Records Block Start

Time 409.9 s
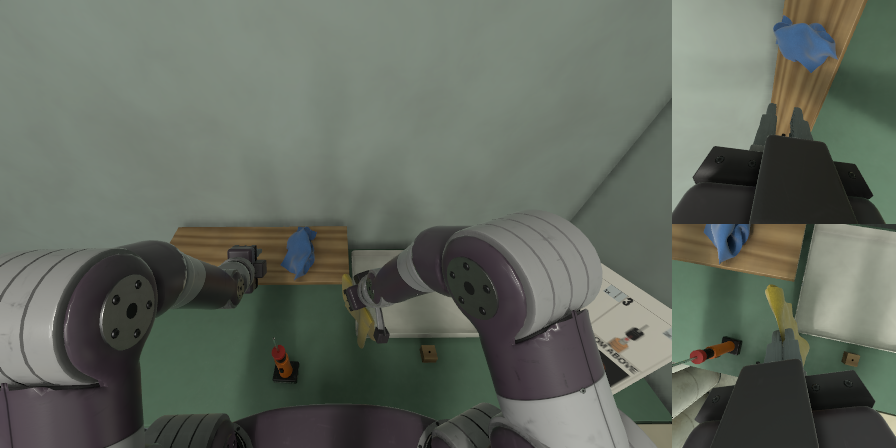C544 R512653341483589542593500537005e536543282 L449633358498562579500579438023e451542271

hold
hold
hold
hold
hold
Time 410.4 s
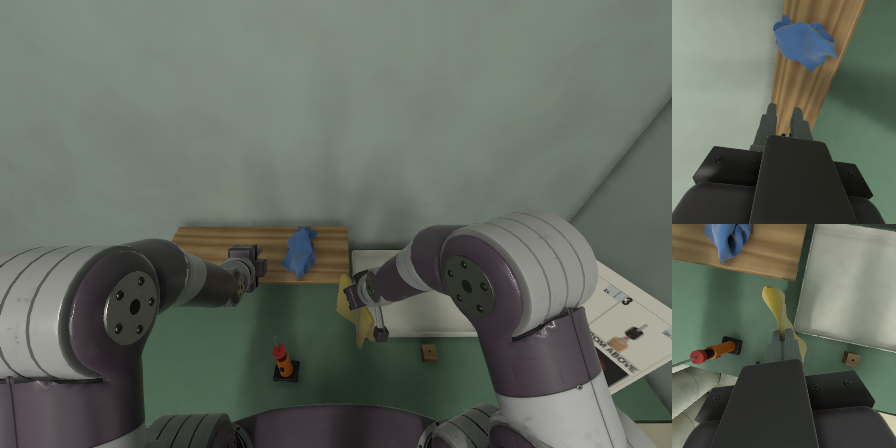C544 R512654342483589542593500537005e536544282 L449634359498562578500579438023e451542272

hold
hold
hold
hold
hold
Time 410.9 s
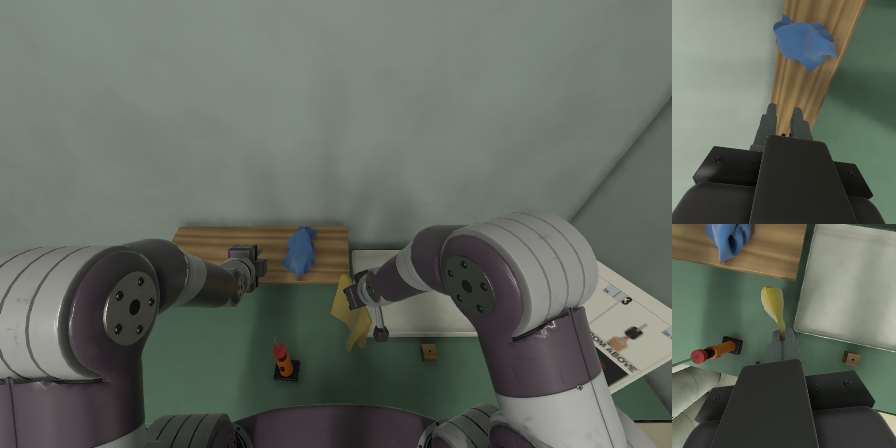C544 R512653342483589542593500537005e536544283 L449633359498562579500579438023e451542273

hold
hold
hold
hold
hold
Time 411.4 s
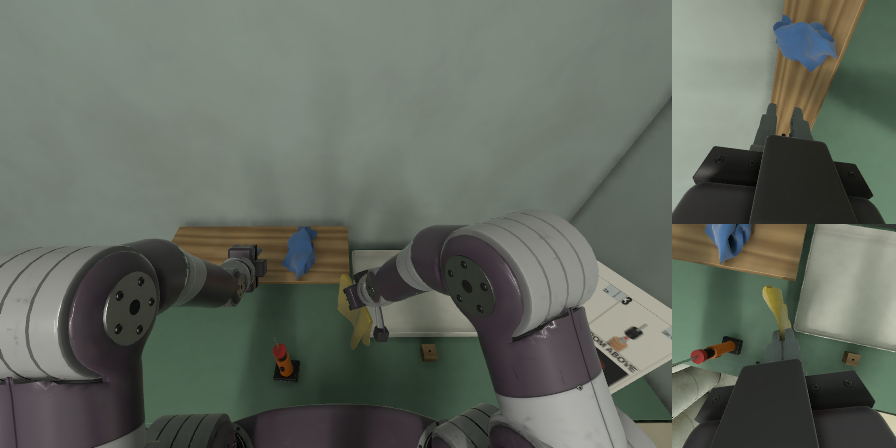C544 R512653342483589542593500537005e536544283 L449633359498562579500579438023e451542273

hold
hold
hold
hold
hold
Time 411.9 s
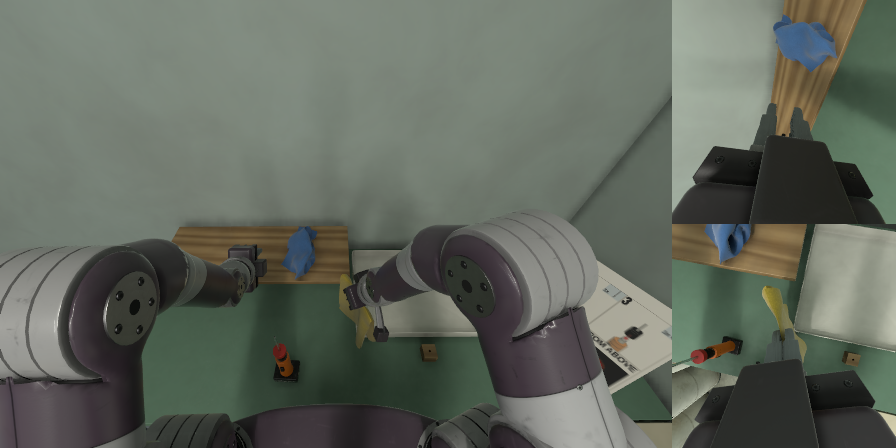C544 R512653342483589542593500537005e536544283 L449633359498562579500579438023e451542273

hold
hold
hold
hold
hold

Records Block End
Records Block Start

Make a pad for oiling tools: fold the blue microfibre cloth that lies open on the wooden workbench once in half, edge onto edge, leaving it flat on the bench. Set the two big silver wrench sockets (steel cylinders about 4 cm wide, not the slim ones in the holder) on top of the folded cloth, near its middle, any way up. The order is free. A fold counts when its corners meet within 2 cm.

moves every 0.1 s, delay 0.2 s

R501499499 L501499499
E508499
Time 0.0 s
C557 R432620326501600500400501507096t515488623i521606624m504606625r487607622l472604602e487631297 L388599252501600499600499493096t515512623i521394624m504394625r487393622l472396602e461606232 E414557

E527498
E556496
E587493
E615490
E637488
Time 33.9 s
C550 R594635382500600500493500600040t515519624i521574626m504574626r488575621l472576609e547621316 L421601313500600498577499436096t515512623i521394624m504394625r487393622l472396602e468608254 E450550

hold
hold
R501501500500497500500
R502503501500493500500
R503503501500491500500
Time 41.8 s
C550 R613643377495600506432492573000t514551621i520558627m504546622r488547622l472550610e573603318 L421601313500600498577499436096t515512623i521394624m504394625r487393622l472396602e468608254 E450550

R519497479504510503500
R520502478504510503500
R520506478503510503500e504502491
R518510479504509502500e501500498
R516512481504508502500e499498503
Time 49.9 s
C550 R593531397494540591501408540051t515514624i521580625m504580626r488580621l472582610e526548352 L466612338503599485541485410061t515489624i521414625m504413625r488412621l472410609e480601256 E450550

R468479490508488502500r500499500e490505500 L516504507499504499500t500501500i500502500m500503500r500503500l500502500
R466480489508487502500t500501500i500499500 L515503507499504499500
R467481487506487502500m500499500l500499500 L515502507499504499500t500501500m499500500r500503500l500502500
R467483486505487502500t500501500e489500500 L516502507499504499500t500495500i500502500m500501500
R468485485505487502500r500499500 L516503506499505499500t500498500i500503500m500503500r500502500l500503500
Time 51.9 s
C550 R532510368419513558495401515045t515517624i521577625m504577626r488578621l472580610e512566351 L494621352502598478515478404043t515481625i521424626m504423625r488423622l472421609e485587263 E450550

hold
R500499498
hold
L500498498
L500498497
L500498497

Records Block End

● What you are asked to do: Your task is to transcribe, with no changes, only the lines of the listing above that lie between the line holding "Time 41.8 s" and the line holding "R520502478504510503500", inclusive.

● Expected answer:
Time 41.8 s
C550 R613643377495600506432492573000t514551621i520558627m504546622r488547622l472550610e573603318 L421601313500600498577499436096t515512623i521394624m504394625r487393622l472396602e468608254 E450550

R519497479504510503500
R520502478504510503500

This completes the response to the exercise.